Absolut Fringe: PaperDolls – Constellations

Constellations presented by PaperDolls in the Absolut Fringe Festival
Running from 13 – 22 September

Queuing outside D-Light Studios, for PaperDolls’ Constellations in the Absolut Fringe, I don’t even have to close my eyes to pretend that I am in Berlin and not in Fairview. There are a lot of punks outside this warehouse-cum-arts space, which is consoling proof that neither the art forms of theatre nor punk are dead. It feels like this crowd is waiting for a gig to start. In a way they are. PaperDoll’s Constellations is darkly accompanied by the Noisecore band WolfBait. PaperDolls are a company, highly praised for their viscerally choreographed aerial feats, which first took flight in last year’s Absolut Fringe in their namesake debut.

The audience is lead into the space, five at a time, up a steep corrugated ramp. In the warehouse, the light is dim and we are assigned burlap sacks to sit on. We are warned that the placement of our burlap sack is important as the performers could be flying just above our heads. This safety warning lends a sense of excitement for the unexpected. Looking up, there are ropes and trapezes enticingly slung from industrial beams. The performers crouch, nested in the centre of the room.

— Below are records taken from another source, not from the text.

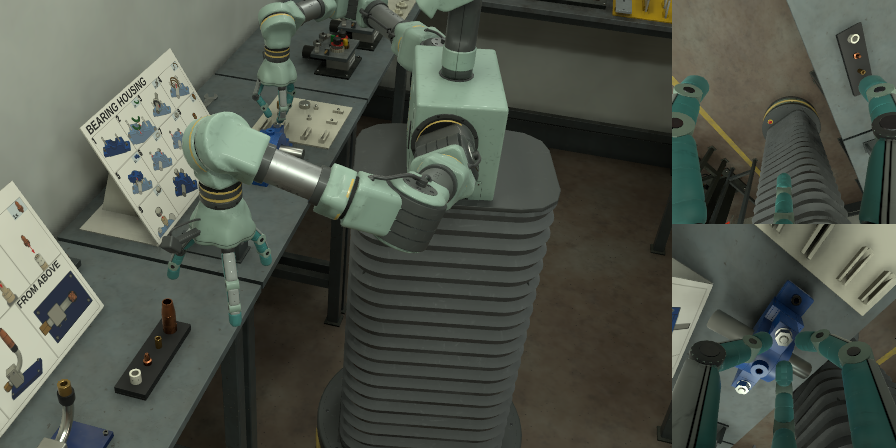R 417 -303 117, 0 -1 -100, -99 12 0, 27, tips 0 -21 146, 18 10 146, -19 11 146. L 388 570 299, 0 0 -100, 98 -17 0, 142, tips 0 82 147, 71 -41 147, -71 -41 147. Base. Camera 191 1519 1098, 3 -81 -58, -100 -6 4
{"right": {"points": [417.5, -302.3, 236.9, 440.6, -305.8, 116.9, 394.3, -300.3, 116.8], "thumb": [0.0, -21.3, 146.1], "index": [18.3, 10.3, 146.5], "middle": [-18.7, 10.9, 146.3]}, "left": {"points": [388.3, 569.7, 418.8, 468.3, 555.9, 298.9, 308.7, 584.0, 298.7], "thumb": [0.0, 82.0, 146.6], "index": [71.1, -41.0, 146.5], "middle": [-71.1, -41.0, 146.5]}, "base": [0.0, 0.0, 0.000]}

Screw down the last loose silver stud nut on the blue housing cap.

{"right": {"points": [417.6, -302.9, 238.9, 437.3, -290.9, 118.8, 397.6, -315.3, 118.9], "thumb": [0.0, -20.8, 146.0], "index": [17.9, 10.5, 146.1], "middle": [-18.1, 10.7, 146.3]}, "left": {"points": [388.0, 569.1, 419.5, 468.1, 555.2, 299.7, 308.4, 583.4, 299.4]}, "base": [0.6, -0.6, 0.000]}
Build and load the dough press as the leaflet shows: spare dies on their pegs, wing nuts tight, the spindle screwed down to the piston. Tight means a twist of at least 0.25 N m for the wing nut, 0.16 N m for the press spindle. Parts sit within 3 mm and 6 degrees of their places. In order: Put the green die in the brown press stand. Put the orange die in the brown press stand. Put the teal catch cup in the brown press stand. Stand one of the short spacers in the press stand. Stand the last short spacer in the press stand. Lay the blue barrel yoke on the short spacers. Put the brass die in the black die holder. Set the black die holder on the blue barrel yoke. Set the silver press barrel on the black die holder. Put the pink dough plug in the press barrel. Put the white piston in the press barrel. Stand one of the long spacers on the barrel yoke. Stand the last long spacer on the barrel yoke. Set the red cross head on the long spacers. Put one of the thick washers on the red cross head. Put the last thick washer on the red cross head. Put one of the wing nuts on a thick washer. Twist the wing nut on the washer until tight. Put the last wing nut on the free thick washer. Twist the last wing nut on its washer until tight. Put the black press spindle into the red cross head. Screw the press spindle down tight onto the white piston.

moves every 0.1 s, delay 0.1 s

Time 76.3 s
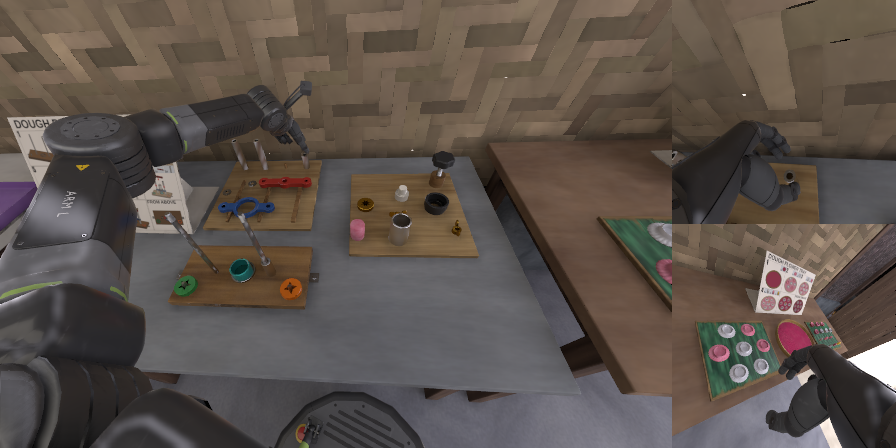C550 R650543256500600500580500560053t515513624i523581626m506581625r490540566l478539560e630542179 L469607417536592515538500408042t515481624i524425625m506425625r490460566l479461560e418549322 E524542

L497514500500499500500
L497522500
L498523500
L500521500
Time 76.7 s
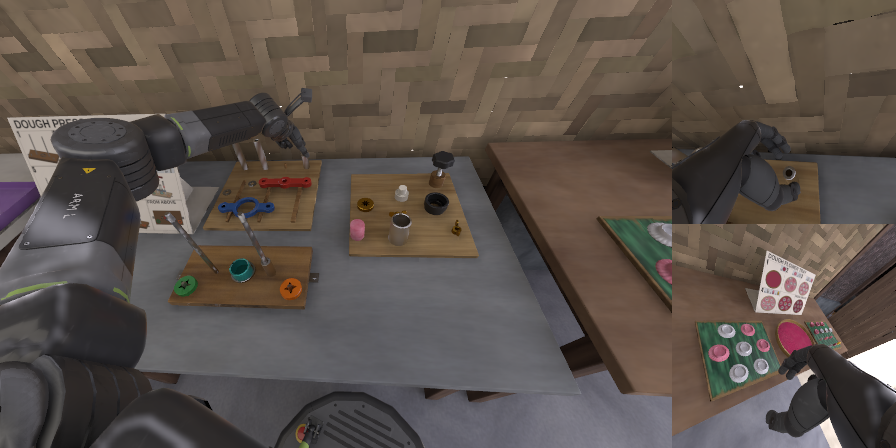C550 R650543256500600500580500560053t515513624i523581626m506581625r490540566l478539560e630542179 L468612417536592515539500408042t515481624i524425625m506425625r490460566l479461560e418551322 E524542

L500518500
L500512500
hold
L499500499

Occasionally they ruffle their shoulders and roll their necks in birdlike movements, offering predictions of their flight to come.

At first, two of the performers display achingly grounded acrobatics, which create a beautifully slow ascent towards the first aerial element of the performance. At the start of the piece, flight is not found easily. After all, many of the performers are bound in ropes. Abandoning the ground, eventually the performers fully inhabit the entire space, swinging above our burlap sacks. Wrists still tethered in rope, their flight is not joyous but seemingly an expression of some confined angst.

The piece flings itself into a second room. The performance in the first room, establishes PaperDolls’ undeniable acrobatic skill, but in the second room they create a truly dynamic, sinuously powerful performance. The starkly beautiful final tableau offers a brutally vivacious climax. It turns out, thanks to PaperDolls, that aerial work, along with punk and theatre, is far from dead.